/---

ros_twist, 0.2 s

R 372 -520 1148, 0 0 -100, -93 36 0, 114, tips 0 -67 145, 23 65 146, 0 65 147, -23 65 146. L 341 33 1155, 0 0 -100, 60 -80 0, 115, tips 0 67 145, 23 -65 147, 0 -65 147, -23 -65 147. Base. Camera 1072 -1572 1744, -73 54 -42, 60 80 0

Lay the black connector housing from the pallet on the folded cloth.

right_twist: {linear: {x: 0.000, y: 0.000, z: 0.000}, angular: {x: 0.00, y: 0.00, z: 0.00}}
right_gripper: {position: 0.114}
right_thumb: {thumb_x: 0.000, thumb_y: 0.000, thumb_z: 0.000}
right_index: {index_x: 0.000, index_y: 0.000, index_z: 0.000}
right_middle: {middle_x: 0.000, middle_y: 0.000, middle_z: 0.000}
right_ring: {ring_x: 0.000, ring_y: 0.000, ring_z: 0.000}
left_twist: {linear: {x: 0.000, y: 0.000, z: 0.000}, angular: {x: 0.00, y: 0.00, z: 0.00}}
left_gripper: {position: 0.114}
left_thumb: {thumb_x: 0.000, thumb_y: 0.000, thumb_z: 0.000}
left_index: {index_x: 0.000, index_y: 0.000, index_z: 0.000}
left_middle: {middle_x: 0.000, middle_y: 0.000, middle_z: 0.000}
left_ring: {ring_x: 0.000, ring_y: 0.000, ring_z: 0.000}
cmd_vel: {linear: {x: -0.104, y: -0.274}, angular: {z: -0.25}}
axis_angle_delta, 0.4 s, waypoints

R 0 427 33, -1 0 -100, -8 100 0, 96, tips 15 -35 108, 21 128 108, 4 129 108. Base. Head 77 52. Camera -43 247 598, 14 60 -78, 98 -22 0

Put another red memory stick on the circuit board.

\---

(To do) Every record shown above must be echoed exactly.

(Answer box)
ros_twist, 0.2 s

R 372 -520 1148, 0 0 -100, -93 36 0, 114, tips 0 -67 145, 23 65 146, 0 65 147, -23 65 146. L 341 33 1155, 0 0 -100, 60 -80 0, 115, tips 0 67 145, 23 -65 147, 0 -65 147, -23 -65 147. Base. Camera 1072 -1572 1744, -73 54 -42, 60 80 0

Lay the black connector housing from the pallet on the folded cloth.

right_twist: {linear: {x: 0.000, y: 0.000, z: 0.000}, angular: {x: 0.00, y: 0.00, z: 0.00}}
right_gripper: {position: 0.114}
right_thumb: {thumb_x: 0.000, thumb_y: 0.000, thumb_z: 0.000}
right_index: {index_x: 0.000, index_y: 0.000, index_z: 0.000}
right_middle: {middle_x: 0.000, middle_y: 0.000, middle_z: 0.000}
right_ring: {ring_x: 0.000, ring_y: 0.000, ring_z: 0.000}
left_twist: {linear: {x: 0.000, y: 0.000, z: 0.000}, angular: {x: 0.00, y: 0.00, z: 0.00}}
left_gripper: {position: 0.114}
left_thumb: {thumb_x: 0.000, thumb_y: 0.000, thumb_z: 0.000}
left_index: {index_x: 0.000, index_y: 0.000, index_z: 0.000}
left_middle: {middle_x: 0.000, middle_y: 0.000, middle_z: 0.000}
left_ring: {ring_x: 0.000, ring_y: 0.000, ring_z: 0.000}
cmd_vel: {linear: {x: -0.104, y: -0.274}, angular: {z: -0.25}}
axis_angle_delta, 0.4 s, waypoints

R 0 427 33, -1 0 -100, -8 100 0, 96, tips 15 -35 108, 21 128 108, 4 129 108. Base. Head 77 52. Camera -43 247 598, 14 60 -78, 98 -22 0

Put another red memory stick on the circuit board.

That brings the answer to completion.